What I have done so far:
Let $(G,*)$ be a finite non-trivial group with $Z(G) = [G,G]$, that is, $G/Z(G)$ is Abelian.
Define $n := \exp(G/Z(G))$ and $s := n-1$ and $m := \exp(Z(G))$.
Since $\exp(G/Z(G)) = n$, it follows $\forall x \in G: x^n \in Z(G)$ and $\forall x \in G\ \exists z \in Z(G): x^n = z \wedge x = x^{-(n-1)}*z = x^{-s}*z$.
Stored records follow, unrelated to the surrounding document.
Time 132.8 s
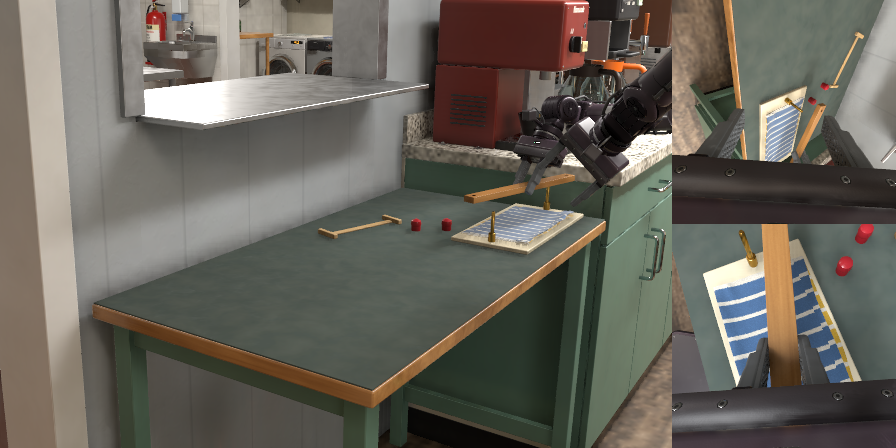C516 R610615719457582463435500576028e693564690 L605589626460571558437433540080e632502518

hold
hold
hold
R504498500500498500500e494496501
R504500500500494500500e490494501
From $Z(G) = [G,G]$ it follows that every commutator of $G$ commutes with every other element in $G$.
Let $x,y \in G$.
$[x,y] = x*y*x^{-1}*y^{-1} = (x^{-s}*z)*y*(x^{-s}*z)^{-1}*y^{-1} = x^{-s}*z*y*z^{-1}*x^{s}*y^{-1} = x^{-s}*y*x^{s}*y^{-1} = [x^{-s},y] = [x,y]^{-s}$
So $[x,y]^n = [x,y]^{1+s} = 1$.
We know $\forall w \in G'\ \exists r \in \mathbb N_+\ \exists a_1,...,a_r,b_1,...,b_r \in G\ \exists \ell_1,...,\ell_r \in \mathbb Z: w = [a_1,b_1]^{\ell_1}*...*[a_r,b_r]^{\ell_r}$.
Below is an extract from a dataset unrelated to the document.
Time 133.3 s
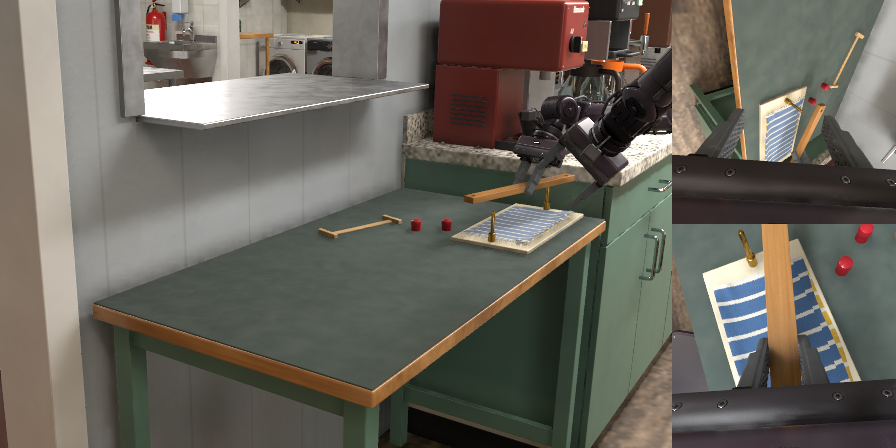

With $Z(G) = [G,G]$ we infer $w^n = ([a_1,b_1]^{\ell_1}*...*[a_r,b_r]^{\ell_r})^n = ([a_1,b_1]^{\ell_1})^n*...*([a_r,b_r]^{\ell_r})^n = ([a_1,b_1]^n)^{\ell_1}*...*([a_r,b_r]^n)^{\ell_r} = 1^{\ell_1}*...*1^{\ell_r} = 1$
So $\forall w \in G': ord(w) \leq n$ and $\exp(Z(G)) = m \leq n = \exp(G/Z(G))$.
We assume $n > 1$ and $G$ is a $p$-group, that is, $\exists n_0 \in \mathbb N_+: n = p^{n_0}$.
Let $x \in G\setminus Z(G)$ such that $ord(x Z(G)) = p^{n_0} = \exp(G/Z(G))$.
By choice of $x$ and definition of $n$ it follows $\forall \ell \in \mathbb N_+: (\ell < n_0) \supset (x^{p^\ell} \notin Z(G))$, that is, $\exists y \in G: [y,x^{p^{n_0-1}}] \not= 1$.
Note $\forall \ell \in \mathbb N_+: [y,x^{p^{\ell}}] = [y,x]^{p^{\ell}}$ because every commutator in $G$ commutes with every element of $G$.
Moreover, $[y,x]^{p^{n_0}} = [y,x^{p^{n_0}}] = 1$ because $x^{p^{n_0}} \in Z(G)$. Thus, $ord([y,x]) \leq p^{n_0}$.
If $ord([y,x]) = p^{n_0} = n$, then $n = ord([y,x]) \leq \exp(G') = \exp(Z(G)) = m \leq n$.
Question: Why is $ord([y,x]) < p^{n_0}$ impossible? This last step eludes me. Thank you for your thoughts!!
By assumption $[y,x]^{p^{n_0-1}} = [y,x^{p^{n_0-1}}] \ne 1$. Since $o([y,x])$ is a power of $p$. it must be greater than $p^{n_0-1}$, so it must be $p^{n_0}$.